I hated all that messing around. I wanted to play a game!
 
Just reading through this thread brings back sooo many memories! Getting a new game only to find it needed over 600kb conventional memory when you were over the moon at having 590-5 and having to spend ages disabling things correctly.
 
Yeah brings back a lot of memories. Finely tuning boot scripts to leave as much memory free as possible whilst still loading all the drivers necessary. I remember finding a cdrom driver that worked with 95% of all drives and took up minimal memory - funny how happy that made me! Working in a pc shop back then so having boot disks that worked with lots of different hardware helped a lot.
 
Argh HIMEM... never had a problem with sound tho as my card was 100% compatible with Soundblaster 16 and AWE64, etc.
 
my first gaming experience was C and C 1 on the Dos, at the time I was maybe 5-6 but I remember not knowing the play command, so reinstalling every time. Never had any of those mentioned issues though
 
And of course back then you couldn't just do a simple google search to find out how to get your soundcard working or how to get xms memory.
 
I don't remember having problems with memory but getting the Soundblaster to work and tweaking the IRQs wasn't fun. Also running a basic BNC network was quite painful in Windows 95.
 
Urghhh extended memory is the one of the few times iv seen my dad look so so confused with dos! (he loved unix)

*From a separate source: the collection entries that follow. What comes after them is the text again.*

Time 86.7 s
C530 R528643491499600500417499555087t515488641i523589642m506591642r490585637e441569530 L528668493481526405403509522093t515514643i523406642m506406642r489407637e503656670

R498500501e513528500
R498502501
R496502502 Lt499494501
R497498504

I learnt the sound card stuff all by my self at the tender age of 4 as my neighbour had all the sounds in goblins and I wanted them too!
 
Only 2 of those niggles were really bad.

The Memory/expanded memory, and autoexec.back/config.sys :)

The hard drive space is to be honest still a problem today (and much worse for poor console owners:p), the IRQ issues you only really ran into when you changed hardware, and the copy protection wasn't a major issue (unlike modern drm..), and the cases are the reason I always buy a brand name now:) (having left a blood trail in many an old machine).

I actually miss the old days at times, when games had to rely more on gameplay and/or story than how they looked with a quad SLI running 3d at 2048 pixels:p

I used to have about 20 or so boot discs for different games with different variations of the config/autoexec files loading different things into himem and extended memory :) (I think I had 4 basic ones with different combinations of cd rom and sound card driver, then had others that juggled the basic settings depending on the game).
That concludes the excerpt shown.